Conductas afectivo-sexuales con el personal

Las relaciones entre profesionales y personas usuarias son naturales e inherentes a la prestación de apoyos y en el contexto de la atención no siempre es fácil definir el marco relacional y deslindar lo profesional de lo personal.

Es habitual que las personas con discapacidad se sientan atraídas por el personal que les atiende en los servicios residenciales o diurnos en los que pasan la mayor parte del tiempo; también lo es que atribuyan un sentido erótico a algunos contactos físicos que tienen con ellos. A ello también puede contribuir el hecho de que, en ocasiones, el carácter asexuado que se ha tendido a atribuir a las personas con discapacidad, puede llevar al personal a adoptar actitudes, verbales o físicas, susceptibles de generar equívocos e interpretaciones erróneas en cuanto a la naturaleza de sus relaciones.

Es indispensable actuar con cautela y evitar cualquier equívoco, de modo que no conviene, como a veces ocurre, mostrarse condescendientes con las conductas no adecuadas que presentan algunas personas con discapacidad (en particular, tocamientos, por parte de usuarios a mujeres con discapacidad o a miembros del personal femenino). No debe permitirse que los hombres con discapacidad presenten, en estos aspectos, un comportamiento sexual que en ningún caso sería tolerado si lo presentara un hombre sin discapacidad. Debe prestarse atención y cuidados similares a todas las personas, sin diferencias que puedan ser entendidas como preferencias afectivas.
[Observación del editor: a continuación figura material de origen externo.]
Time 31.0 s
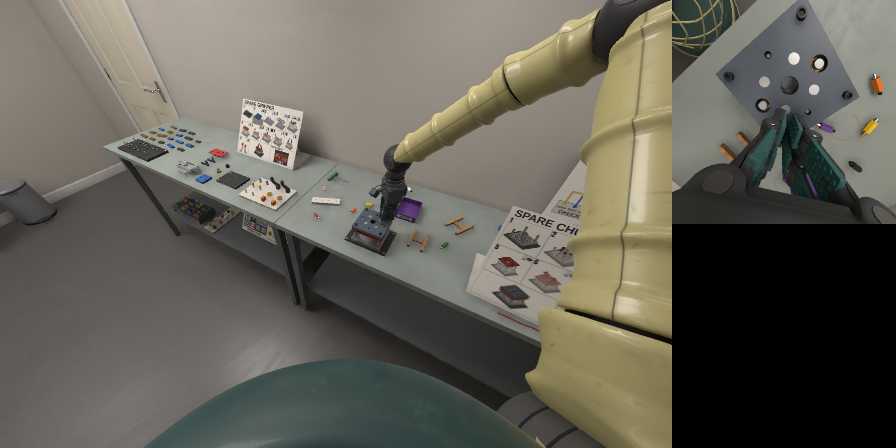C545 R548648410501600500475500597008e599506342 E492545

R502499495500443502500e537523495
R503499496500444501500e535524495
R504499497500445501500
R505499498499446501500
Pautas de buenas prácticas

Las personas profesionales debemos aprender a gestionar de forma adecuada nuestras propias emociones como parte de nuestra tarea profesional de apoyo. La relación con las personas usuarias debe mantenerse en el terreno profesional y en las y los profesionales recae la responsabilidad de que así sea.

Diversas estrategias pueden contribuir a frenar este tipo de conductas:

  • El personal debe explicar claramente a la persona con discapacidad que presenta esa conducta, que no le agrada que le toque, le bese o le acaricie de esa manera.
  • Cuando se observe que un usuario se siente atraído, está enamorado o parece obsesionado con alguna de sus cuidadoras, lo más conveniente es que le atienda otra profesional.
  • Una vez que la persona usuaria ha interiorizado el mensaje, puede recurrirse a técnicas de apoyo conductual.

Los programas de educación sexual, tanto cuando se dirigen a las personas usuarias como cuando se dirigen a las y los profesionales, deben incorporar esta dimensión.